About Audio-to-Audio
Use Cases
Speech Enhancement (Noise removal)
Speech Enhancement is a bit self explanatory. It improves (or enhances) the quality of an audio by removing noise. There are multiple libraries to solve this task, such as Speechbrain, Asteroid and ESPNet. Here is a simple example using Speechbrain
from speechbrain.pretrained import SpectralMaskEnhancement
model = SpectralMaskEnhancement.from_hparams(
"speechbrain/mtl-mimic-voicebank"
)
model.enhance_file("file.wav")
Alternatively, you can use Inference Endpoints to solve this task
import json
import requests
headers = {"Authorization": f"Bearer {API_TOKEN}"}
API_URL = "https://api-inference.huggingface.co/models/speechbrain/mtl-mimic-voicebank"
def query(filename):
with open(filename, "rb") as f:
data = f.read()
response = requests.request("POST", API_URL, headers=headers, data=data)

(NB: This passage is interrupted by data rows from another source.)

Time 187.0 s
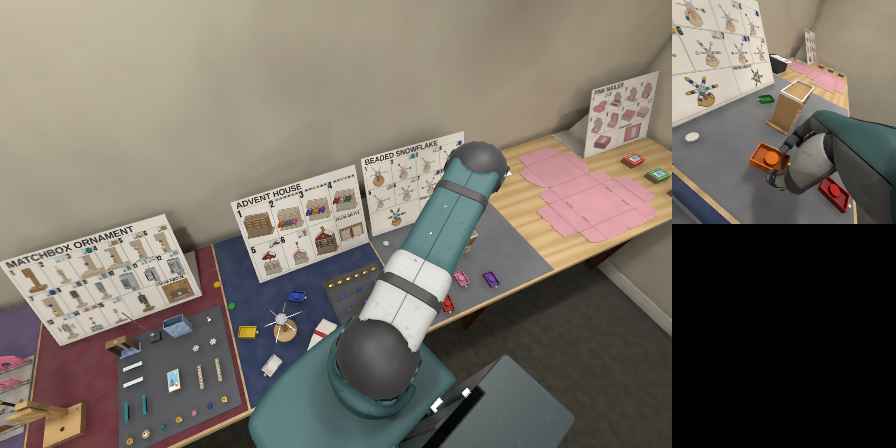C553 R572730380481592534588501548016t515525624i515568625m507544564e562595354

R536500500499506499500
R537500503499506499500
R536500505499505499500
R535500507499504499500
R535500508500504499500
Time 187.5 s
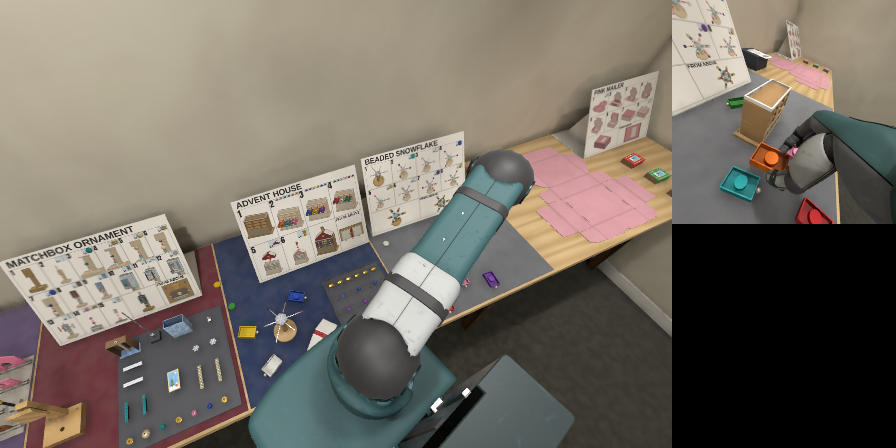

return json.loads(response.content.decode("utf-8"))
data = query("sample1.flac")
You can use huggingface.js to infer with audio-to-audio models on Hugging Face Hub.
import { HfInference } from "@huggingface/inference";
const inference = new HfInference(HF_TOKEN);
await inference.audioToAudio({
data: await (await fetch("sample.flac")).blob(),
model: "speechbrain/sepformer-wham",
});
Audio Source Separation
Audio Source Separation allows you to isolate different sounds from individual sources. For example, if you have an audio file with multiple people speaking, you can get an audio file for each of them. You can then use an Automatic Speech Recognition system to extract the text from each of these sources as an initial step for your system!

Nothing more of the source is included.